The number of previous
on-screen adaptations speak to the story’s obvious timelessness, but what’s new
here is the modern urgency Gerwig finds by highlighting key sections in the
lives of Jo March, her friends and family, and fitting them together into a
narrative that uses juxtaposition and non-liner progression to make smartly
contemporary points. Woman’s agency, their relationship to money, and class
tensions are all just as relevant here as the tales of love, both familial and
romantic, that have been fore fronted in previous versions.
The through line of the
film is Jo’s (Ronan) quest to become a published author living in New York, and
her struggles with the practical difficulties of that, as well as trying to
find her voice as a writer, are used by Gerwig to draw parallels between
Alcott, her fictional heroine, and Gerwig herself, along with countless other
little women over the last 150 years.

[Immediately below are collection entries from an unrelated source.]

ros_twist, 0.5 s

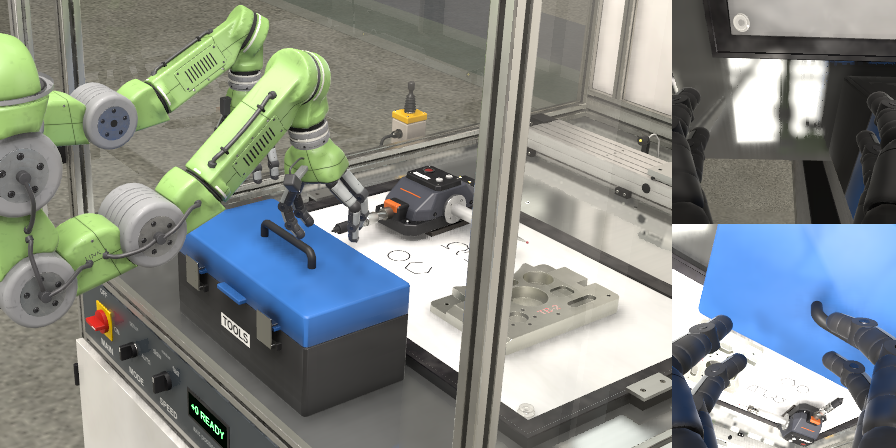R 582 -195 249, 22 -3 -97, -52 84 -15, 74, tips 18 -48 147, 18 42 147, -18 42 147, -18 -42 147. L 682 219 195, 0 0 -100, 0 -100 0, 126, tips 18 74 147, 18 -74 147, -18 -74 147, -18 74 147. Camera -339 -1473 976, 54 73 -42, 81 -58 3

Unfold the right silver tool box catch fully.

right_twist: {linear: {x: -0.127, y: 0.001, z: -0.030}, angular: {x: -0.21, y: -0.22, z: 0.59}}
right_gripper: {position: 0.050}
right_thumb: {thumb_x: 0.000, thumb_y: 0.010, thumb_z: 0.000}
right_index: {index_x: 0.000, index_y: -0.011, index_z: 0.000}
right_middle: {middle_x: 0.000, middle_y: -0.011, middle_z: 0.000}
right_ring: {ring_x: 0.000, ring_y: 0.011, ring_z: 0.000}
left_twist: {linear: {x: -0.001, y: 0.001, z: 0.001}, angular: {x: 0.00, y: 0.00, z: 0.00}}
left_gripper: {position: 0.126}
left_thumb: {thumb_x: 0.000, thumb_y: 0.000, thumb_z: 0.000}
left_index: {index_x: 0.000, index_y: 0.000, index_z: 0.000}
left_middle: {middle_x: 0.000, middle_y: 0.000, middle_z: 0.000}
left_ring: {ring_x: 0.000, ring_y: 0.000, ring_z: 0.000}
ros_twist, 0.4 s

There is a real sense of the impact of
the novel, the way it has become a source of connection for so many generations
of girls, young and old, including those onscreen.
This is a real
masterpiece of a film, and what most excites me is that we are seeing in real
time the development of Gerwig, Ronan and Chalamet into maybe the most exciting
young team in American cinema. After Ladybird and Little women, the promise of
what this group could produce in the coming decade makes me feel like Jo March
watching her first book be printed into existence, a sense that the world of
art could be about to make a great leap forward.